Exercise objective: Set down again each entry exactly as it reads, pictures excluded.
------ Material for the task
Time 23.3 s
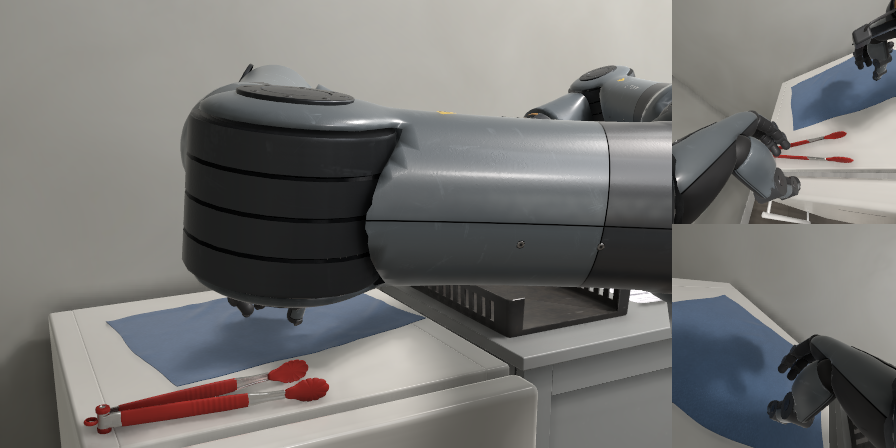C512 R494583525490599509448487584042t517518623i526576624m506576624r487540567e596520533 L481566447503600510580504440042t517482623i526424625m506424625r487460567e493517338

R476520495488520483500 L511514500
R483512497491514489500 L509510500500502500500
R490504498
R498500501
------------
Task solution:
Time 23.3 s
C512 R494583525490599509448487584042t517518623i526576624m506576624r487540567e596520533 L481566447503600510580504440042t517482623i526424625m506424625r487460567e493517338

R476520495488520483500 L511514500
R483512497491514489500 L509510500500502500500
R490504498
R498500501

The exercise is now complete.